Our goal is to solve the system and find $x(t)$ and $y(t)$. (The populations of rabbits and coyotes, if we had data to use to estimate values of the parameters $a$, $b$, $c$, and $d$.)

It's convenient to use matrix notation. We'll write

\begin{align*} \frac{dx}{dt}&=ax+by\\ \frac{dy}{dt}&=cx+dy\\ \end{align*}

as

$$\left(\begin{array}{c} \frac{dx}{dt}\\ \frac{dy}{dt} \end{array}\right) =\left(\begin{array}{cc}a & b \\c & d\end{array}\right)\left(\begin{array}{c} x\\ y\end{array}\right)$$

As mathematicians, we're going to try to use a technique we've seen before to find a solution. We'll guess $$x(t)=c_1e^{\lambda t}$$ and $$y(t)=c_2e^{\lambda t}.$$

The derivatives are: $\frac{dx}{dt}=c_1\lambda e^{\lambda t}$ and $\frac{dy}{dt}=c_2\lambda e^{\lambda t}$. Plug into the matrix equation:

$$\left(\begin{array}{c} c_1\lambda e^{\lambda t}\\ c_2\lambda e^{\lambda t} \end{array}\right) =\left(\begin{array}{cc}a & b \\c & d\end{array}\right)\left(\begin{array}{c} c_1e^{\lambda t}\\ c_2e^{\lambda t}\end{array}\right).$$

For the most part matrix arithmetic behaves the way you think it should:

$$\lambda e^{\lambda t}\left(\begin{array}{c} c_1\\ c_2 \end{array}\right) =e^{\lambda t}\left(\begin{array}{cc}a & b \\c & d\end{array}\right)\left(\begin{array}{c} c_1\\ c_2\end{array}\right)$$$$\lambda \left(\begin{array}{c} c_1\\ c_2 \end{array}\right) =\left(\begin{array}{cc}a & b \\c & d\end{array}\right)\left(\begin{array}{c} c_1\\ c_2\end{array}\right)$$

Remember $a$, $b$, $c$, and $d$ are known parameters. We're trying to find $\lambda$ and a vector $ \left(\begin{array}{c} c_1\\ c_2 \end{array}\right)$ that do something rather special:

$$\lambda \left(\begin{array}{c} c_1\\ c_2 \end{array}\right) =\left(\begin{array}{cc}a & b \\c & d\end{array}\right)\left(\begin{array}{c} c_1\\ c_2\end{array}\right)$$

Multiplying the vector by the matrix is the same as just multiplying it by a constant!
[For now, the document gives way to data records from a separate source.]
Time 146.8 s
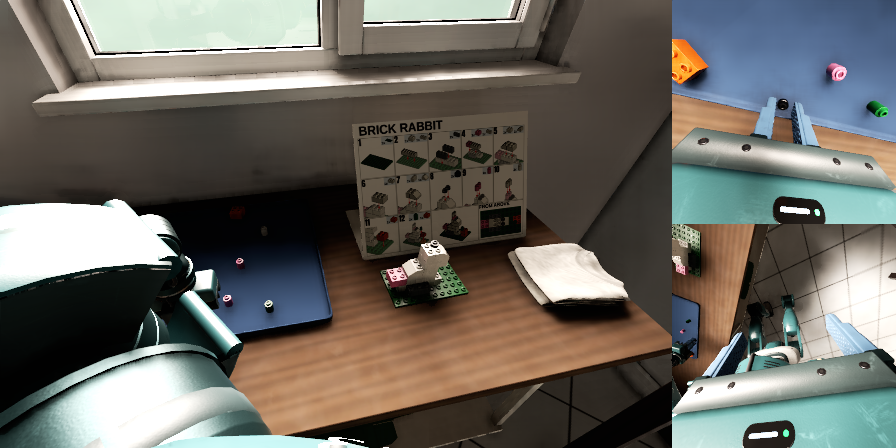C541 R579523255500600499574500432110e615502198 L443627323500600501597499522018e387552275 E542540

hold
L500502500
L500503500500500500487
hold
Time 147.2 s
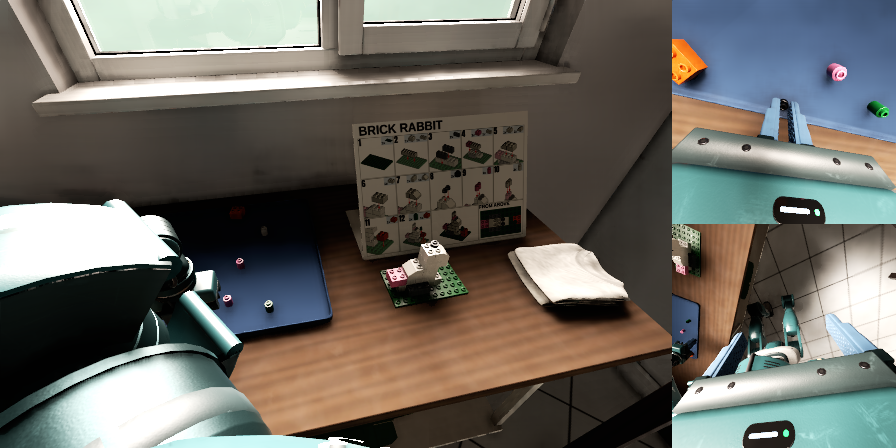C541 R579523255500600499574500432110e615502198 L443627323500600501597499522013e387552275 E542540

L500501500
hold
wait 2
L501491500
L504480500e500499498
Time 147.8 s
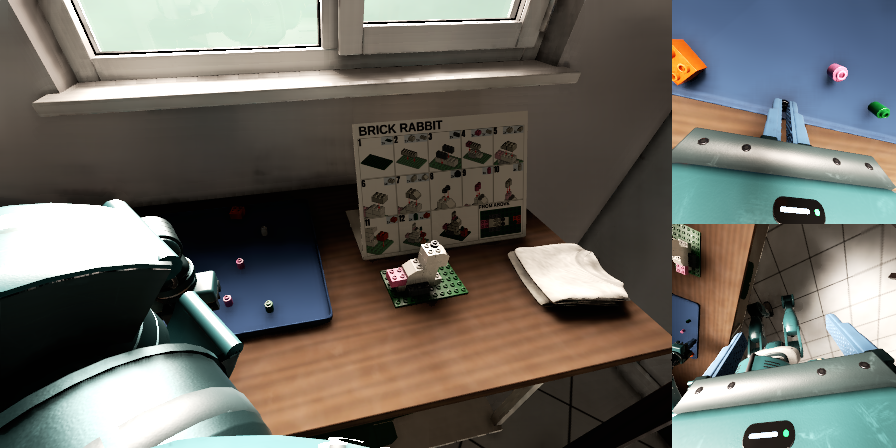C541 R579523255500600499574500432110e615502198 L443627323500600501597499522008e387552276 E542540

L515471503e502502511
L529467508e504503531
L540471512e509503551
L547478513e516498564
  • $\lambda$ is called an eigenvalue

  • $ \left(\begin{array}{c} c_1\\ c_2 \end{array}\right)$ is called an eigenvector

Notice that $$\left(\begin{array}{c} c_1\\ c_2 \end{array}\right)= \left(\begin{array}{c} 0\\ 0 \end{array}\right)$$

always satisfies the equation. This solution is called the trivial solution and mostly isn't helpful. So, we're looking for a non-trivial solution.

We'll do a little matrix arithmetic and interpretation to find, first, the eigenvalue(s) and, second the associated eigenvectors.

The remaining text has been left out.